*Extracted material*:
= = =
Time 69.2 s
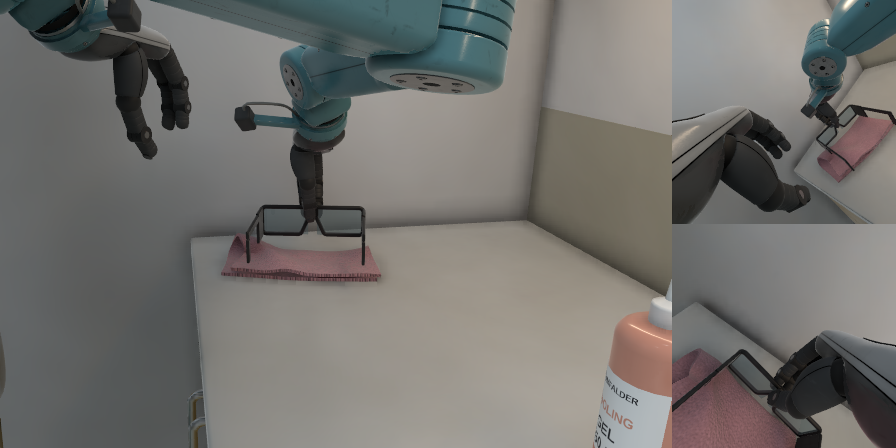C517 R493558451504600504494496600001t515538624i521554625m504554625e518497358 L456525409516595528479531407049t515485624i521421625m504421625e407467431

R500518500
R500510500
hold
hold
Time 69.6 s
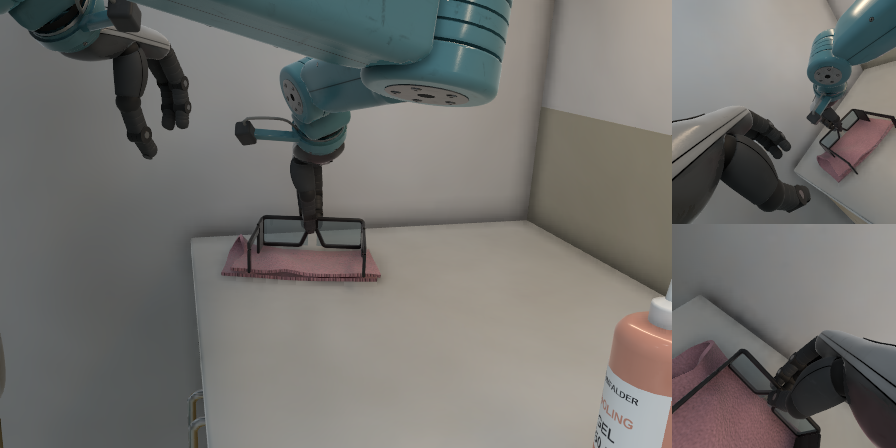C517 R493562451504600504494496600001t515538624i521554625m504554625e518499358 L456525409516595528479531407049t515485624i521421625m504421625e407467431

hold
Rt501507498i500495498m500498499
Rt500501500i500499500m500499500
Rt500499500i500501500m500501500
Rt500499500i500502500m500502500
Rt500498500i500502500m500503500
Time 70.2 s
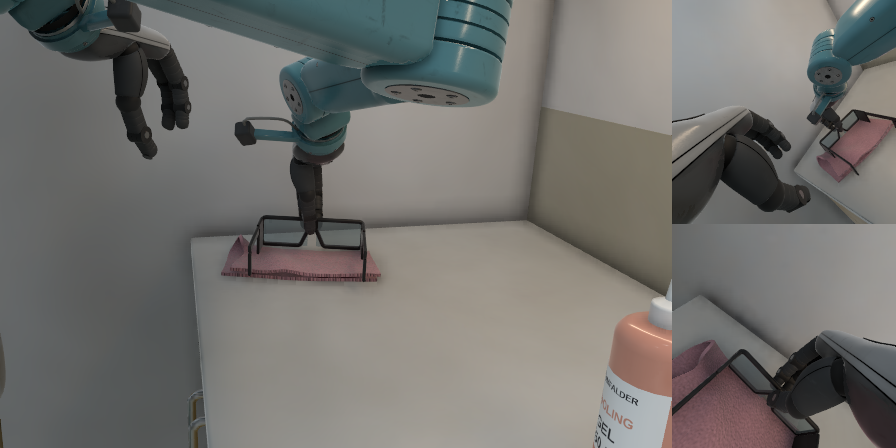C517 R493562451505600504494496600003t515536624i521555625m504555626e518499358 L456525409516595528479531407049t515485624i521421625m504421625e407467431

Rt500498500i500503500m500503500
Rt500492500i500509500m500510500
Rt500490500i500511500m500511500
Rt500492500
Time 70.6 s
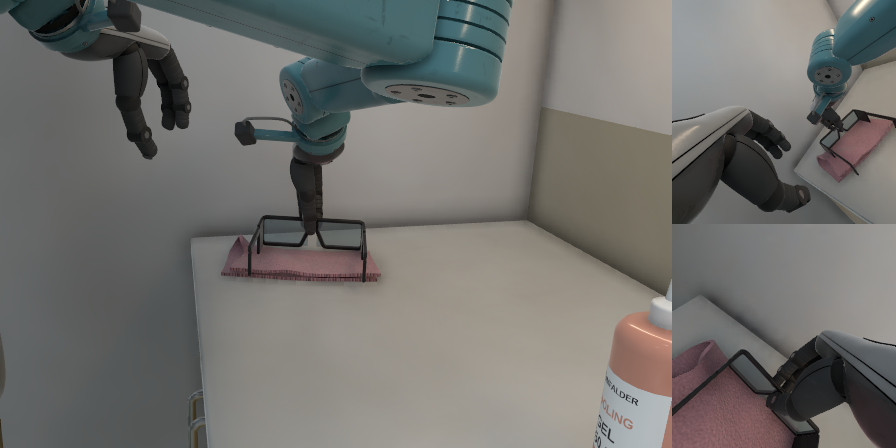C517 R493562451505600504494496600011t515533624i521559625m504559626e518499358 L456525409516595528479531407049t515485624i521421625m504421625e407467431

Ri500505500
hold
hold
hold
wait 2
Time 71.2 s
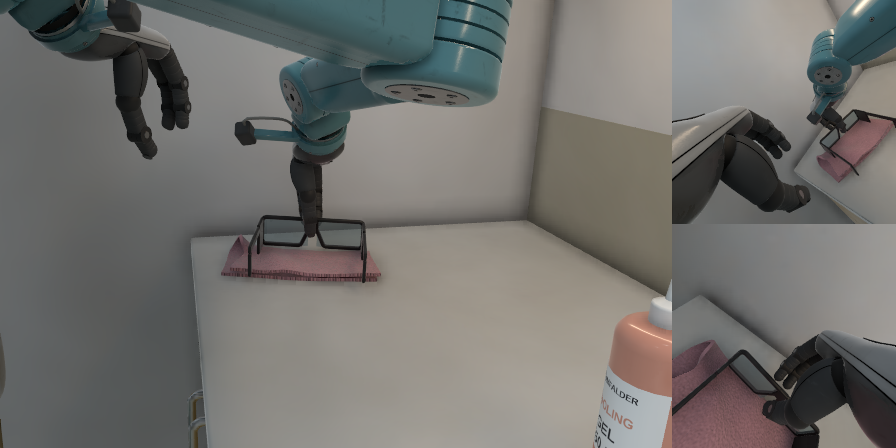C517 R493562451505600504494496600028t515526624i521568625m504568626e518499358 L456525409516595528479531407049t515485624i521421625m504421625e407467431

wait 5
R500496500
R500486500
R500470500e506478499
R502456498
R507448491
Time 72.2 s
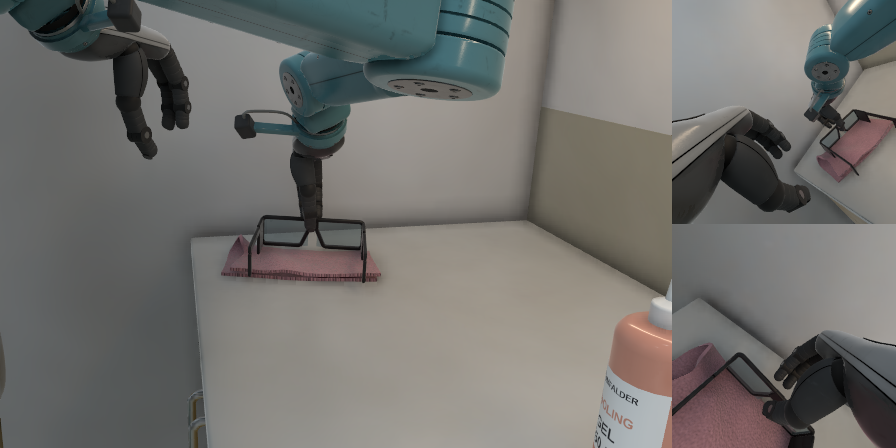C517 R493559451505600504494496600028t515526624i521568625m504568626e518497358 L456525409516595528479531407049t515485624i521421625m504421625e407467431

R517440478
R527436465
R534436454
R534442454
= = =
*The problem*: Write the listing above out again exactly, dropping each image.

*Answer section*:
Time 69.2 s
C517 R493558451504600504494496600001t515538624i521554625m504554625e518497358 L456525409516595528479531407049t515485624i521421625m504421625e407467431

R500518500
R500510500
hold
hold
Time 69.6 s
C517 R493562451504600504494496600001t515538624i521554625m504554625e518499358 L456525409516595528479531407049t515485624i521421625m504421625e407467431

hold
Rt501507498i500495498m500498499
Rt500501500i500499500m500499500
Rt500499500i500501500m500501500
Rt500499500i500502500m500502500
Rt500498500i500502500m500503500
Time 70.2 s
C517 R493562451505600504494496600003t515536624i521555625m504555626e518499358 L456525409516595528479531407049t515485624i521421625m504421625e407467431

Rt500498500i500503500m500503500
Rt500492500i500509500m500510500
Rt500490500i500511500m500511500
Rt500492500
Time 70.6 s
C517 R493562451505600504494496600011t515533624i521559625m504559626e518499358 L456525409516595528479531407049t515485624i521421625m504421625e407467431

Ri500505500
hold
hold
hold
wait 2
Time 71.2 s
C517 R493562451505600504494496600028t515526624i521568625m504568626e518499358 L456525409516595528479531407049t515485624i521421625m504421625e407467431

wait 5
R500496500
R500486500
R500470500e506478499
R502456498
R507448491
Time 72.2 s
C517 R493559451505600504494496600028t515526624i521568625m504568626e518497358 L456525409516595528479531407049t515485624i521421625m504421625e407467431

R517440478
R527436465
R534436454
R534442454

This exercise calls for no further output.